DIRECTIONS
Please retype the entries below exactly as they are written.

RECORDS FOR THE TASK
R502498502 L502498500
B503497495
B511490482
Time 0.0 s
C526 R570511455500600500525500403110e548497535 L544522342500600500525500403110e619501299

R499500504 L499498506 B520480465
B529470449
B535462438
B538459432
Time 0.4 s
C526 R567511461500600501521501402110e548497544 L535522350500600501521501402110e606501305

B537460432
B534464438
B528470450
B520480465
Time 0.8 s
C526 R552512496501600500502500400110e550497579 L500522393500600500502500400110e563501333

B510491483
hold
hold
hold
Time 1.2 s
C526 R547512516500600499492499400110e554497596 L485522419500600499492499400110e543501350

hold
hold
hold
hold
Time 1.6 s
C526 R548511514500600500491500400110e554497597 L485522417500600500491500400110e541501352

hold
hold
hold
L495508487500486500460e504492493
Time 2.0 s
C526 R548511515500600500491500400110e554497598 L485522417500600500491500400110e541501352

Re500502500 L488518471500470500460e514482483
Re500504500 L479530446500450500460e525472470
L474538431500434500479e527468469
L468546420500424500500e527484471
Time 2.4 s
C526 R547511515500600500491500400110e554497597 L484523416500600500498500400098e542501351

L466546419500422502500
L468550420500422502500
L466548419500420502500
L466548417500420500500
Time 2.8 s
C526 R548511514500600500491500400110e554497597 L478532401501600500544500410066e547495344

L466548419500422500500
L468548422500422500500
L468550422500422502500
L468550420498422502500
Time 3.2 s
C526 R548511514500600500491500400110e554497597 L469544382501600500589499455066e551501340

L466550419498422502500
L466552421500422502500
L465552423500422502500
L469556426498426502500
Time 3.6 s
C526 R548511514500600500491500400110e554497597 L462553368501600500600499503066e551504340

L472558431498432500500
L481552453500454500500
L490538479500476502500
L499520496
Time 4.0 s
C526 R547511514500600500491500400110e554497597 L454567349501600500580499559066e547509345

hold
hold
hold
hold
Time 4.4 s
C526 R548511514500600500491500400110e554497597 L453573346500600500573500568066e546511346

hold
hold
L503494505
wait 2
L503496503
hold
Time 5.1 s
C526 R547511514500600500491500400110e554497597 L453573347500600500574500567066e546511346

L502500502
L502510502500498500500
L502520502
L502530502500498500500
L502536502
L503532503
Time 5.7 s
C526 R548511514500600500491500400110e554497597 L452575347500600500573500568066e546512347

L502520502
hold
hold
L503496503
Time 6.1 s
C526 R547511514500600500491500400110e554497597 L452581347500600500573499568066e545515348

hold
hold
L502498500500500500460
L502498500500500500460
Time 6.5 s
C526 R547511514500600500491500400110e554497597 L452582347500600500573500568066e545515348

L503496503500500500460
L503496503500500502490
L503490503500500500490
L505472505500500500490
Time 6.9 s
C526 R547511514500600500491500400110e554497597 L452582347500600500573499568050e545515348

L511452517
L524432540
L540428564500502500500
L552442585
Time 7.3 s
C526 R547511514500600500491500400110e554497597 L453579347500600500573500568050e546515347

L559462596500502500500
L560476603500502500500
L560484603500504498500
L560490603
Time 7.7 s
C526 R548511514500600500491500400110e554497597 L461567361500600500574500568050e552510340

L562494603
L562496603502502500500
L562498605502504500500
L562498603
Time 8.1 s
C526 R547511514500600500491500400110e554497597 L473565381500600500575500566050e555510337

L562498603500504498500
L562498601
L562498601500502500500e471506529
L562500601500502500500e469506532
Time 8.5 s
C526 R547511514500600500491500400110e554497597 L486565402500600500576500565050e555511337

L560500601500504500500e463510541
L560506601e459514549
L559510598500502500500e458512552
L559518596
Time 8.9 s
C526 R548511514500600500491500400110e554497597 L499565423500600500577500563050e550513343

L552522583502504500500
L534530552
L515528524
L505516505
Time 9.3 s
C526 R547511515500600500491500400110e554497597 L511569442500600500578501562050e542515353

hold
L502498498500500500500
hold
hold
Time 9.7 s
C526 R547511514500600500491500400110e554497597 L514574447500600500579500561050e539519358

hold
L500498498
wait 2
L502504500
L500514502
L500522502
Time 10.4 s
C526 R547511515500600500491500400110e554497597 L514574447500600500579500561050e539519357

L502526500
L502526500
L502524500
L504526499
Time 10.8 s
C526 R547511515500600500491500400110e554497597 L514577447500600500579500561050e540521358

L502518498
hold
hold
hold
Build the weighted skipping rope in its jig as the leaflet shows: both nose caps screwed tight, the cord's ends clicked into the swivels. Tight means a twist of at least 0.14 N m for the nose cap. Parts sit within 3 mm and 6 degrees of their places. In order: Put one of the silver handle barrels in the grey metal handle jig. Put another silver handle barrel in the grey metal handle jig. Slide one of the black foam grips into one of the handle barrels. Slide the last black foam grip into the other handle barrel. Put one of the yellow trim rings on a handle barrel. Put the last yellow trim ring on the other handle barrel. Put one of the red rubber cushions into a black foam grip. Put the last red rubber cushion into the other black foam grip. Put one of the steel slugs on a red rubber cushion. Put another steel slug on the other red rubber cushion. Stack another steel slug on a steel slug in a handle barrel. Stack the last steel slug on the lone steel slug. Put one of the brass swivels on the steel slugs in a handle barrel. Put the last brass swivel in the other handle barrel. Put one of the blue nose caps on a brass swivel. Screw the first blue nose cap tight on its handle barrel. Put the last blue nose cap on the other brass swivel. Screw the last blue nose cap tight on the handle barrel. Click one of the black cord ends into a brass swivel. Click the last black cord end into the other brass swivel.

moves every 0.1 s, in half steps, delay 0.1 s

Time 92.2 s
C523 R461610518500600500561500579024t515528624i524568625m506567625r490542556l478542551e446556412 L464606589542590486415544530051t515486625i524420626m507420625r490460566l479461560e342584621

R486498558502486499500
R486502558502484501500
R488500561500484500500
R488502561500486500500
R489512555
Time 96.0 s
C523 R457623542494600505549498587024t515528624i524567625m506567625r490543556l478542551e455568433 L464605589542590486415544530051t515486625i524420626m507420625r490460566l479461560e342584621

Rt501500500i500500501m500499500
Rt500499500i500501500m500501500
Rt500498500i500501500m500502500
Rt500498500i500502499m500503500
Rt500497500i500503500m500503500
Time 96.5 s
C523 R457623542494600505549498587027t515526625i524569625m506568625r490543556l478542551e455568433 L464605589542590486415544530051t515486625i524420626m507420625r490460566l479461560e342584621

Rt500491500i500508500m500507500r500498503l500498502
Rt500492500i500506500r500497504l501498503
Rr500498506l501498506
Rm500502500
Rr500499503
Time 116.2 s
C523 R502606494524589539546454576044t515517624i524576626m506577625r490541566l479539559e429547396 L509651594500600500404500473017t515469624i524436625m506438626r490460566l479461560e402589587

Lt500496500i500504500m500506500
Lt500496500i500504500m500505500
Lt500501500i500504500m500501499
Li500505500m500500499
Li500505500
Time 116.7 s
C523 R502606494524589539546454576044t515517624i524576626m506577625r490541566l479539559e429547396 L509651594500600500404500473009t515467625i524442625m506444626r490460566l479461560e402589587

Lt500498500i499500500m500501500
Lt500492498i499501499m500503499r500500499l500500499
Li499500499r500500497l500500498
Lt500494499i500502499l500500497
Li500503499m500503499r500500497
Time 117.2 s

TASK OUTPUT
R502498502 L502498500
B503497495
B511490482
Time 0.0 s
C526 R570511455500600500525500403110e548497535 L544522342500600500525500403110e619501299

R499500504 L499498506 B520480465
B529470449
B535462438
B538459432
Time 0.4 s
C526 R567511461500600501521501402110e548497544 L535522350500600501521501402110e606501305

B537460432
B534464438
B528470450
B520480465
Time 0.8 s
C526 R552512496501600500502500400110e550497579 L500522393500600500502500400110e563501333

B510491483
hold
hold
hold
Time 1.2 s
C526 R547512516500600499492499400110e554497596 L485522419500600499492499400110e543501350

hold
hold
hold
hold
Time 1.6 s
C526 R548511514500600500491500400110e554497597 L485522417500600500491500400110e541501352

hold
hold
hold
L495508487500486500460e504492493
Time 2.0 s
C526 R548511515500600500491500400110e554497598 L485522417500600500491500400110e541501352

Re500502500 L488518471500470500460e514482483
Re500504500 L479530446500450500460e525472470
L474538431500434500479e527468469
L468546420500424500500e527484471
Time 2.4 s
C526 R547511515500600500491500400110e554497597 L484523416500600500498500400098e542501351

L466546419500422502500
L468550420500422502500
L466548419500420502500
L466548417500420500500
Time 2.8 s
C526 R548511514500600500491500400110e554497597 L478532401501600500544500410066e547495344

L466548419500422500500
L468548422500422500500
L468550422500422502500
L468550420498422502500
Time 3.2 s
C526 R548511514500600500491500400110e554497597 L469544382501600500589499455066e551501340

L466550419498422502500
L466552421500422502500
L465552423500422502500
L469556426498426502500
Time 3.6 s
C526 R548511514500600500491500400110e554497597 L462553368501600500600499503066e551504340

L472558431498432500500
L481552453500454500500
L490538479500476502500
L499520496
Time 4.0 s
C526 R547511514500600500491500400110e554497597 L454567349501600500580499559066e547509345

hold
hold
hold
hold
Time 4.4 s
C526 R548511514500600500491500400110e554497597 L453573346500600500573500568066e546511346

hold
hold
L503494505
wait 2
L503496503
hold
Time 5.1 s
C526 R547511514500600500491500400110e554497597 L453573347500600500574500567066e546511346

L502500502
L502510502500498500500
L502520502
L502530502500498500500
L502536502
L503532503
Time 5.7 s
C526 R548511514500600500491500400110e554497597 L452575347500600500573500568066e546512347

L502520502
hold
hold
L503496503
Time 6.1 s
C526 R547511514500600500491500400110e554497597 L452581347500600500573499568066e545515348

hold
hold
L502498500500500500460
L502498500500500500460
Time 6.5 s
C526 R547511514500600500491500400110e554497597 L452582347500600500573500568066e545515348

L503496503500500500460
L503496503500500502490
L503490503500500500490
L505472505500500500490
Time 6.9 s
C526 R547511514500600500491500400110e554497597 L452582347500600500573499568050e545515348

L511452517
L524432540
L540428564500502500500
L552442585
Time 7.3 s
C526 R547511514500600500491500400110e554497597 L453579347500600500573500568050e546515347

L559462596500502500500
L560476603500502500500
L560484603500504498500
L560490603
Time 7.7 s
C526 R548511514500600500491500400110e554497597 L461567361500600500574500568050e552510340

L562494603
L562496603502502500500
L562498605502504500500
L562498603
Time 8.1 s
C526 R547511514500600500491500400110e554497597 L473565381500600500575500566050e555510337

L562498603500504498500
L562498601
L562498601500502500500e471506529
L562500601500502500500e469506532
Time 8.5 s
C526 R547511514500600500491500400110e554497597 L486565402500600500576500565050e555511337

L560500601500504500500e463510541
L560506601e459514549
L559510598500502500500e458512552
L559518596
Time 8.9 s
C526 R548511514500600500491500400110e554497597 L499565423500600500577500563050e550513343

L552522583502504500500
L534530552
L515528524
L505516505
Time 9.3 s
C526 R547511515500600500491500400110e554497597 L511569442500600500578501562050e542515353

hold
L502498498500500500500
hold
hold
Time 9.7 s
C526 R547511514500600500491500400110e554497597 L514574447500600500579500561050e539519358

hold
L500498498
wait 2
L502504500
L500514502
L500522502
Time 10.4 s
C526 R547511515500600500491500400110e554497597 L514574447500600500579500561050e539519357

L502526500
L502526500
L502524500
L504526499
Time 10.8 s
C526 R547511515500600500491500400110e554497597 L514577447500600500579500561050e540521358

L502518498
hold
hold
hold
Build the weighted skipping rope in its jig as the leaflet shows: both nose caps screwed tight, the cord's ends clicked into the swivels. Tight means a twist of at least 0.14 N m for the nose cap. Parts sit within 3 mm and 6 degrees of their places. In order: Put one of the silver handle barrels in the grey metal handle jig. Put another silver handle barrel in the grey metal handle jig. Slide one of the black foam grips into one of the handle barrels. Slide the last black foam grip into the other handle barrel. Put one of the yellow trim rings on a handle barrel. Put the last yellow trim ring on the other handle barrel. Put one of the red rubber cushions into a black foam grip. Put the last red rubber cushion into the other black foam grip. Put one of the steel slugs on a red rubber cushion. Put another steel slug on the other red rubber cushion. Stack another steel slug on a steel slug in a handle barrel. Stack the last steel slug on the lone steel slug. Put one of the brass swivels on the steel slugs in a handle barrel. Put the last brass swivel in the other handle barrel. Put one of the blue nose caps on a brass swivel. Screw the first blue nose cap tight on its handle barrel. Put the last blue nose cap on the other brass swivel. Screw the last blue nose cap tight on the handle barrel. Click one of the black cord ends into a brass swivel. Click the last black cord end into the other brass swivel.

moves every 0.1 s, in half steps, delay 0.1 s

Time 92.2 s
C523 R461610518500600500561500579024t515528624i524568625m506567625r490542556l478542551e446556412 L464606589542590486415544530051t515486625i524420626m507420625r490460566l479461560e342584621

R486498558502486499500
R486502558502484501500
R488500561500484500500
R488502561500486500500
R489512555
Time 96.0 s
C523 R457623542494600505549498587024t515528624i524567625m506567625r490543556l478542551e455568433 L464605589542590486415544530051t515486625i524420626m507420625r490460566l479461560e342584621

Rt501500500i500500501m500499500
Rt500499500i500501500m500501500
Rt500498500i500501500m500502500
Rt500498500i500502499m500503500
Rt500497500i500503500m500503500
Time 96.5 s
C523 R457623542494600505549498587027t515526625i524569625m506568625r490543556l478542551e455568433 L464605589542590486415544530051t515486625i524420626m507420625r490460566l479461560e342584621

Rt500491500i500508500m500507500r500498503l500498502
Rt500492500i500506500r500497504l501498503
Rr500498506l501498506
Rm500502500
Rr500499503
Time 116.2 s
C523 R502606494524589539546454576044t515517624i524576626m506577625r490541566l479539559e429547396 L509651594500600500404500473017t515469624i524436625m506438626r490460566l479461560e402589587

Lt500496500i500504500m500506500
Lt500496500i500504500m500505500
Lt500501500i500504500m500501499
Li500505500m500500499
Li500505500
Time 116.7 s
C523 R502606494524589539546454576044t515517624i524576626m506577625r490541566l479539559e429547396 L509651594500600500404500473009t515467625i524442625m506444626r490460566l479461560e402589587

Lt500498500i499500500m500501500
Lt500492498i499501499m500503499r500500499l500500499
Li499500499r500500497l500500498
Lt500494499i500502499l500500497
Li500503499m500503499r500500497
Time 117.2 s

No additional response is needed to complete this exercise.